As adtech and martech converge, the winning architecture is becoming less about moving data between dozens of systems and more about bringing applications, AI and collaboration capabilities to a governed data layer. That’s exactly the direction the market is moving.

Why brands are demanding change

A key driver behind the shift is growing customer demand.

Pilgrim says many large brands are increasingly unwilling to allow their data to move between multiple vendor environments. Instead, they want technology providers to work where the data already resides.

“I’ve been pleasantly surprised about seeing big brands start to really mandate that they do not want their data leaving.”

This trend reflects concerns around privacy, governance and operational efficiency. It also aligns with the broader concept of data gravity, where applications and services are increasingly expected to operate around centralised datasets rather than requiring information to be copied and transferred.

As a result, vendors are being asked to adapt their products and business models to support this new reality.

If they cannot demonstrate a path towards operating within customers’ preferred data environments, they risk losing business to competitors that can.

The measurement opportunity

One of the most significant benefits of convergence may be improved measurement.

Pilgrim points to the resurgence of marketing mix modelling as an example of capabilities that become more effective when organisations can access a consolidated view of customer and campaign data.

Historically, fragmented datasets made it difficult to build accurate measurement frameworks. Today, more platforms are capable of returning event-level and log-level data to central repositories, creating a more complete picture of marketing performance.

This allows organisations to build more sophisticated attribution models and gain deeper insight into the effectiveness of their campaigns.

“Suddenly it becomes really easy to do multi-touch attribution where that was becoming quite a challenge.”

Improved measurement also creates opportunities for better budget allocation, more effective optimisation and stronger business outcomes.

AI accelerates the trend

Artificial intelligence is further reinforcing the convergence between adtech and martech.

Pilgrim said that AI is evolving differently across the two sectors, but is ultimately driving similar outcomes.

Within advertising, AI is moving beyond bidding and targeting towards campaign operations, decision-making and workflow automation.

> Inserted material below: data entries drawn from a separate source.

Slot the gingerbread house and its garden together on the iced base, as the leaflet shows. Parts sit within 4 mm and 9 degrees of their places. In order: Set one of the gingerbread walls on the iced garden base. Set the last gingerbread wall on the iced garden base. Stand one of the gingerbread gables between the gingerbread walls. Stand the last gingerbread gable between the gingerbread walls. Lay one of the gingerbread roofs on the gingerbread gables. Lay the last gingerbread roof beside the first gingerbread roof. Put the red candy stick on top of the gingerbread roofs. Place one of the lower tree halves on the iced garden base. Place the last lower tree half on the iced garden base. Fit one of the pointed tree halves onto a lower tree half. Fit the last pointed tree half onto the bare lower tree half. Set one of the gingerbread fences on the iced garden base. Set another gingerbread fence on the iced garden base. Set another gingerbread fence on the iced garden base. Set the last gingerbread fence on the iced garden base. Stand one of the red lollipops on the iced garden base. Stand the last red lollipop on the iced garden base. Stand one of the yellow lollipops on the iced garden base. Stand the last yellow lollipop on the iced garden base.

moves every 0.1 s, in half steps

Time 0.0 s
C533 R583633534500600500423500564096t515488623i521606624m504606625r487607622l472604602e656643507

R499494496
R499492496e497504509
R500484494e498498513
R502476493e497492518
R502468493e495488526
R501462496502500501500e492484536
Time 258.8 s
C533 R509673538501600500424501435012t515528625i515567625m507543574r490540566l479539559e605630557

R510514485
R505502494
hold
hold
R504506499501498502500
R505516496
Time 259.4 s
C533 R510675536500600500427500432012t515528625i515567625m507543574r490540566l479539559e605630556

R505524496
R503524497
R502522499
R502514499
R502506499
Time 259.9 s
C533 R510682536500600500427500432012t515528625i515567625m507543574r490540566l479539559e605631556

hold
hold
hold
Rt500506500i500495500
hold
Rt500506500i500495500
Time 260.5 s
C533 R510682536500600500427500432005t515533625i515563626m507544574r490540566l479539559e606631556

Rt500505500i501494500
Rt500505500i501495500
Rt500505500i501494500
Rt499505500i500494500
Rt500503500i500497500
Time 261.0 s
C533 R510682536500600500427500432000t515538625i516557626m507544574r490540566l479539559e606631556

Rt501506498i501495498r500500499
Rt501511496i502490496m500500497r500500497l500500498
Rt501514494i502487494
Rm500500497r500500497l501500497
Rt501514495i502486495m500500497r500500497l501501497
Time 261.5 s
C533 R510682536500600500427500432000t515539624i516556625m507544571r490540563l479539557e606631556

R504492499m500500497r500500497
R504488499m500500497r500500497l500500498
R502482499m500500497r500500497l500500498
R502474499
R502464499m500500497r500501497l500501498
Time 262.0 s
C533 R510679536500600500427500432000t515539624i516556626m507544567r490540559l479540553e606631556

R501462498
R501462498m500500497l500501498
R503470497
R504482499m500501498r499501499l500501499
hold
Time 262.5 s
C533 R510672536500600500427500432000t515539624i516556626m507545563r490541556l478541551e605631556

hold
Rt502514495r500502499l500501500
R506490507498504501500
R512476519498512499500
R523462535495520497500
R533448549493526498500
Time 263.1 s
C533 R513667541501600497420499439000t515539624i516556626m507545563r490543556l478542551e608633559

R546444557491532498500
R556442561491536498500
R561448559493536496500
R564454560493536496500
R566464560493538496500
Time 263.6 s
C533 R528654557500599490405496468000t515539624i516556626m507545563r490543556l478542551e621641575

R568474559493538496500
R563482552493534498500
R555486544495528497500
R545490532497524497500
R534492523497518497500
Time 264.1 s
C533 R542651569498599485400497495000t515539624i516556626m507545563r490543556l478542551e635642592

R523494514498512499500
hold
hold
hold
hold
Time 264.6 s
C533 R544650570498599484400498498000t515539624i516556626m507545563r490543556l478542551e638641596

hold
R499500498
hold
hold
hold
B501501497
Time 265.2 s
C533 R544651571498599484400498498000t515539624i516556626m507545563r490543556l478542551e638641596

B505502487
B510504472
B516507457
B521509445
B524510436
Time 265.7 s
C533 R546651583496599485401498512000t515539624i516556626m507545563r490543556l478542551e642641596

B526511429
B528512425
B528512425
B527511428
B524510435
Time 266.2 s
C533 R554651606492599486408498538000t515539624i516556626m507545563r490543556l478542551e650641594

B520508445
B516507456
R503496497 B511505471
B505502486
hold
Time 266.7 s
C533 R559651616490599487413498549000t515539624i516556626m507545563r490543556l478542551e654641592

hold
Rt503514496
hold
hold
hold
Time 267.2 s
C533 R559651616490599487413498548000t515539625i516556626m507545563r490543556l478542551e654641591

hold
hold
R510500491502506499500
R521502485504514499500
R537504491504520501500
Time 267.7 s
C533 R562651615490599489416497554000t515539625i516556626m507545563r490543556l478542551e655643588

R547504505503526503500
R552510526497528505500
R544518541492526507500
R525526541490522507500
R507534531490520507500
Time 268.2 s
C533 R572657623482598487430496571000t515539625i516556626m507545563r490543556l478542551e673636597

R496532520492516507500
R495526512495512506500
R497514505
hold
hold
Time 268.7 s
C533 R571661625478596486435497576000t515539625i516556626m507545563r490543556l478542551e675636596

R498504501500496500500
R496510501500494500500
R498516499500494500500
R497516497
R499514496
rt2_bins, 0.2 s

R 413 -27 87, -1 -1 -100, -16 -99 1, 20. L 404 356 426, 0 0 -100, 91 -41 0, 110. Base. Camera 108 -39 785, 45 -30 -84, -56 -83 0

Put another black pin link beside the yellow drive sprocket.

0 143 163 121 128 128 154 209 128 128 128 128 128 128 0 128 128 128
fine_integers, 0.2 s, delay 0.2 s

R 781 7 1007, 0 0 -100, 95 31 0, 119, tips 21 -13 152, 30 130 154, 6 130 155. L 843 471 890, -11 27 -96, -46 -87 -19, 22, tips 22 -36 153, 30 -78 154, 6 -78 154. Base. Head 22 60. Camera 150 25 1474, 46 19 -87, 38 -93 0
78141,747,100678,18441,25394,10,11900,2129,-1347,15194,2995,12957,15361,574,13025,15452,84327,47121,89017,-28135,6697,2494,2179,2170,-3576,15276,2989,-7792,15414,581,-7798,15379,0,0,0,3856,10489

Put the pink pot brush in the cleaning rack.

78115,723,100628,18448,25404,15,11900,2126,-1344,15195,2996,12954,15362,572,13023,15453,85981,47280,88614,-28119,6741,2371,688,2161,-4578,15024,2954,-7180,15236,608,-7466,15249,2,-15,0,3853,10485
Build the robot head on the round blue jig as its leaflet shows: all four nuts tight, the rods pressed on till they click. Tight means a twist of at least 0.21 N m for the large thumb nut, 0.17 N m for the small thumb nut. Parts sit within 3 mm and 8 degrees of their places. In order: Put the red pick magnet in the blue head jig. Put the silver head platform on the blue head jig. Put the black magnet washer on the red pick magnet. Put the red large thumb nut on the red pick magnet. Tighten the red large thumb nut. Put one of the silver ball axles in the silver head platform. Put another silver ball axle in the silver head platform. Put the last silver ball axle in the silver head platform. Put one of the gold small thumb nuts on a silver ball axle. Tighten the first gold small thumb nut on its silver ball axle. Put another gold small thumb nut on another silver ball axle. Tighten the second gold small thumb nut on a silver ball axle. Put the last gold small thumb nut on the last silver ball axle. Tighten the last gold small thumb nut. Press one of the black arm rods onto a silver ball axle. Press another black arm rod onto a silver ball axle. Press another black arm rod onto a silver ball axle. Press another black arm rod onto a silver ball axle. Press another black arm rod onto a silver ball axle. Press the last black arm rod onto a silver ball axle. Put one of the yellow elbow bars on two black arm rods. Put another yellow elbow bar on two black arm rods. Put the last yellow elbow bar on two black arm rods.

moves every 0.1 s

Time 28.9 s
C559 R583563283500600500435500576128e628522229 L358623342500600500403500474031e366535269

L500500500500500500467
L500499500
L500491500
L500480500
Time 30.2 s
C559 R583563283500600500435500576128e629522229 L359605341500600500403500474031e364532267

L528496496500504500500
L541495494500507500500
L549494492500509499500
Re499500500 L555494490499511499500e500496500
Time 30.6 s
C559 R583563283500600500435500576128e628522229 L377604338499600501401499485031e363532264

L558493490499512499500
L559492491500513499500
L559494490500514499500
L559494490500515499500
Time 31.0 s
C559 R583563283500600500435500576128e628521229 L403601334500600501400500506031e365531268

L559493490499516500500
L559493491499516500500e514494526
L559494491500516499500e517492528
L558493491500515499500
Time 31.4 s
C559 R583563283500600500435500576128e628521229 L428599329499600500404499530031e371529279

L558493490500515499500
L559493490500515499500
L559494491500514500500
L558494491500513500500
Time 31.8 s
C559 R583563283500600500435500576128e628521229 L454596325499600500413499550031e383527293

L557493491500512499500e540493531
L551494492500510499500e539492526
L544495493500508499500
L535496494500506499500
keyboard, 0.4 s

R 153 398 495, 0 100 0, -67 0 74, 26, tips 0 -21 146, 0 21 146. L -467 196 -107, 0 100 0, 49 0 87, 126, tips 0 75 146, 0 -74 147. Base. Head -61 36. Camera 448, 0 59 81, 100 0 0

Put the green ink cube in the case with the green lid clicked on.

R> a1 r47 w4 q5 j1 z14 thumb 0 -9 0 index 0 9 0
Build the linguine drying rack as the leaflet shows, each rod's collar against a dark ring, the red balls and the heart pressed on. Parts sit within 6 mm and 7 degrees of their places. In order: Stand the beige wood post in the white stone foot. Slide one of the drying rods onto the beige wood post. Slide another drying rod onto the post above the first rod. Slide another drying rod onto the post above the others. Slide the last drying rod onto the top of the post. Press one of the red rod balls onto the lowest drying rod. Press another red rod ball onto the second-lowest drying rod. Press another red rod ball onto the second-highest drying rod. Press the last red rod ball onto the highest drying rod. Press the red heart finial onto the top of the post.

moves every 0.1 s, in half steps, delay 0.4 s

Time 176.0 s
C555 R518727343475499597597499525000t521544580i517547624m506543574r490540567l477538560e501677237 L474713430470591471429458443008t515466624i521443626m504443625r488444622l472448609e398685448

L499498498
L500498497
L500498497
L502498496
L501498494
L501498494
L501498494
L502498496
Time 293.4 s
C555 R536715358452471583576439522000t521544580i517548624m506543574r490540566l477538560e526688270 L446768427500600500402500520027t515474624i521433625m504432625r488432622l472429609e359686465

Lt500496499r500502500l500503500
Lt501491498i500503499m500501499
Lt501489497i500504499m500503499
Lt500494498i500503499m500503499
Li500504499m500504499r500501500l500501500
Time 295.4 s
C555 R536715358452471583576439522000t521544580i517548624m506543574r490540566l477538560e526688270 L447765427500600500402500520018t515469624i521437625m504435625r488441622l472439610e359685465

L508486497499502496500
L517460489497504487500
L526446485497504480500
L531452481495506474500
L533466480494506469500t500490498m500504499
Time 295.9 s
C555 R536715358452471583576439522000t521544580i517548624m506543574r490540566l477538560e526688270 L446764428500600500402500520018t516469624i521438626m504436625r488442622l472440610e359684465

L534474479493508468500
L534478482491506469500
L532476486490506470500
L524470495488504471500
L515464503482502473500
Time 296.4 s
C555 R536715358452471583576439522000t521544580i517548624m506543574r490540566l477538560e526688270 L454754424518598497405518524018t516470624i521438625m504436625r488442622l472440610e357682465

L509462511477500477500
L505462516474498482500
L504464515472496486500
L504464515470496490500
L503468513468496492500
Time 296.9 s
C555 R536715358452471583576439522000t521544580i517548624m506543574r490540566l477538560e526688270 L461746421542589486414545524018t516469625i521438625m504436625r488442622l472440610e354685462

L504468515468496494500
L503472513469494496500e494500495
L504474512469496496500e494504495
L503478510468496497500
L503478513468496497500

In marketing, the focus is shifting from simple copilots towards agentic workflows capable of generating content, optimising customer journeys and automating execution.

These developments rely on access to consistent, high-quality data.

As organisations bring their advertising and marketing datasets together, AI systems gain a more complete understanding of customer behaviour and can respond more effectively in real time.

“The ability to do AI-driven decisioning, hyper-personalisation and real-time personalisation can now genuinely happen.”

Towards a composable future

Looking ahead, Pilgrim expects organisations to gain greater flexibility in how they structure their technology ecosystems.

Rather than being forced into rigid technology stacks, businesses will increasingly be able to choose the tools that best meet their requirements while maintaining a common data foundation.

He describes this as a move towards composability, where organisations can combine technologies in ways that suit their operating models and business objectives.

Ultimately, Pilgrim believes the future of marketing and advertising will be built around shared foundations, including first-party data, identity, AI and measurement.

“They need the same first-party data, the same identity layer, the same AI layer and more and more they need the same measurement spine.”

As those foundations become common across both disciplines, the distinction between adtech and martech may matter far less than it does today.